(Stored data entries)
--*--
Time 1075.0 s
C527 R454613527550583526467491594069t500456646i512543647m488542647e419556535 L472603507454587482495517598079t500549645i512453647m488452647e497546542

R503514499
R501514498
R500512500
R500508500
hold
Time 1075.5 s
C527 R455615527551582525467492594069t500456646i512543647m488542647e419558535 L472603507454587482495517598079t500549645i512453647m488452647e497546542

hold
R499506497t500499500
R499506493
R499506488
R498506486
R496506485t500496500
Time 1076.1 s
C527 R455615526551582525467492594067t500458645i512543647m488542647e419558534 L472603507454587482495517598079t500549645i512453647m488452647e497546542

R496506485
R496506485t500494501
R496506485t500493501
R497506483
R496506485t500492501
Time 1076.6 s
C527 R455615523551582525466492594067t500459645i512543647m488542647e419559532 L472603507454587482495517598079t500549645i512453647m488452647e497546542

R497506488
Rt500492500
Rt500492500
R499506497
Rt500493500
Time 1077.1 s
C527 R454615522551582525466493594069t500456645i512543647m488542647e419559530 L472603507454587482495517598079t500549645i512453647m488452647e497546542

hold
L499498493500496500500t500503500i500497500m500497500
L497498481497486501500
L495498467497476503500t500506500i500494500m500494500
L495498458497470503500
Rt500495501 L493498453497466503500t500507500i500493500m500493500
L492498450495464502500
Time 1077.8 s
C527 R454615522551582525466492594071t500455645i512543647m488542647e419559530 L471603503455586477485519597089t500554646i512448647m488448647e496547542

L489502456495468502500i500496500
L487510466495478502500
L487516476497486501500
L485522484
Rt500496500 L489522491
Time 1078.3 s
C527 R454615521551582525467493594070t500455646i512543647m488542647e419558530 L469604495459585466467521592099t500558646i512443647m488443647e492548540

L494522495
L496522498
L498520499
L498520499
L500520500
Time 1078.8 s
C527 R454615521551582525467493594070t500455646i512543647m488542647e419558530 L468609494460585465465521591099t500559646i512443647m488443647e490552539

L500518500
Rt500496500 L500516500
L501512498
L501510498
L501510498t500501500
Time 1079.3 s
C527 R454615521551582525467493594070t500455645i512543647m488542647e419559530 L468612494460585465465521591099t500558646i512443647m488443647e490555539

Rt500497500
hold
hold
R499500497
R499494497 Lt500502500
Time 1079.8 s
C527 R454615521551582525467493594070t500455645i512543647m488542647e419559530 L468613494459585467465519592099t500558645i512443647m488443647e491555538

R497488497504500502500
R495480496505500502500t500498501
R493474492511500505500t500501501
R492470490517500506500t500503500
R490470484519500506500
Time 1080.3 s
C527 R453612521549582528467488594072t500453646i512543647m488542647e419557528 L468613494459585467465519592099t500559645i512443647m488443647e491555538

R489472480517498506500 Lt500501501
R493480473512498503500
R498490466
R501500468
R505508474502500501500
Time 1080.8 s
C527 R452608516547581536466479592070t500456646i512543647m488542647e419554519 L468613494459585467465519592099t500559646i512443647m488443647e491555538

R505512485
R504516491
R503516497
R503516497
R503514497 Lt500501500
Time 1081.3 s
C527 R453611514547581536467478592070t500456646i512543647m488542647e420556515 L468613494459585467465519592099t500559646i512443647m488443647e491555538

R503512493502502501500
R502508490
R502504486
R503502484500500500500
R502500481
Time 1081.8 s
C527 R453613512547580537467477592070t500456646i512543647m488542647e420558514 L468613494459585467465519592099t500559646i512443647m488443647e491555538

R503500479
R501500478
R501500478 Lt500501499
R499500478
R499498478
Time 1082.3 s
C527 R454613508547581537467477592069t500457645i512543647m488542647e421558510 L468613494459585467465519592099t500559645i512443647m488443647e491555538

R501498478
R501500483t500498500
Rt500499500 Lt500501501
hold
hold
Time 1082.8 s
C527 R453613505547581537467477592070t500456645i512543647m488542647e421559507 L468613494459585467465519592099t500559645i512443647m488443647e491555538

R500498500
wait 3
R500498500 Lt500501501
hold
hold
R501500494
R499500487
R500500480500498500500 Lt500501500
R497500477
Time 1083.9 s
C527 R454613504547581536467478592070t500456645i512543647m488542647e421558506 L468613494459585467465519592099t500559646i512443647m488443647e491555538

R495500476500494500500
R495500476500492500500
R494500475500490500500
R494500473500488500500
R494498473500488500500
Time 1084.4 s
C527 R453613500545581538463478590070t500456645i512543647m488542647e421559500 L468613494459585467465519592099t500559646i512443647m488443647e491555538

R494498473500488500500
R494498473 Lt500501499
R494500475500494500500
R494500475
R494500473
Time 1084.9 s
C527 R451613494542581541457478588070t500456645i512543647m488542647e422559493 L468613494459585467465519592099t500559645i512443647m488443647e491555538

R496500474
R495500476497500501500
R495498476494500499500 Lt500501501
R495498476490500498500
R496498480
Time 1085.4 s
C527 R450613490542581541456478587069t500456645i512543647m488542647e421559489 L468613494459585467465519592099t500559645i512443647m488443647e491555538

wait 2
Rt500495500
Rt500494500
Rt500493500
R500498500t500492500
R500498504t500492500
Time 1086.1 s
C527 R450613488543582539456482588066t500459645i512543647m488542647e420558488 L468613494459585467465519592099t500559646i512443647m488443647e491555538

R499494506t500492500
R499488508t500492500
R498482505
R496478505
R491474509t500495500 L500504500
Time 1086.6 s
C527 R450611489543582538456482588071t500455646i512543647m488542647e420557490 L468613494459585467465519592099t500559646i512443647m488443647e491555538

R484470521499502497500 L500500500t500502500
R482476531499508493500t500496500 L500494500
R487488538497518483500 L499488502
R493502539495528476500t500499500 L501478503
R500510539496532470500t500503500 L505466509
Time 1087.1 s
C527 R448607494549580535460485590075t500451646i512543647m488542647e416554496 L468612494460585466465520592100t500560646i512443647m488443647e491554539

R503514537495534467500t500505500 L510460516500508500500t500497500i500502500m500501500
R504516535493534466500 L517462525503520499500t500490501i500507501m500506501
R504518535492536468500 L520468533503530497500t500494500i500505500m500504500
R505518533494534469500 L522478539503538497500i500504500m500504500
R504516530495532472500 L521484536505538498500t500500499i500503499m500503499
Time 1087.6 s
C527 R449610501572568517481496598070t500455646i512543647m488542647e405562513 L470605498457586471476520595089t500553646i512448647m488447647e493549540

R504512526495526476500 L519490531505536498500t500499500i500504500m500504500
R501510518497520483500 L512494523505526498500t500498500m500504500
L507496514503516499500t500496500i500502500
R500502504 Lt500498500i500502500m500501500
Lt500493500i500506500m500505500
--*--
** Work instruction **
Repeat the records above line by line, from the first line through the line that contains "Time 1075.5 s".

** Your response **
Time 1075.0 s
C527 R454613527550583526467491594069t500456646i512543647m488542647e419556535 L472603507454587482495517598079t500549645i512453647m488452647e497546542

R503514499
R501514498
R500512500
R500508500
hold
Time 1075.5 s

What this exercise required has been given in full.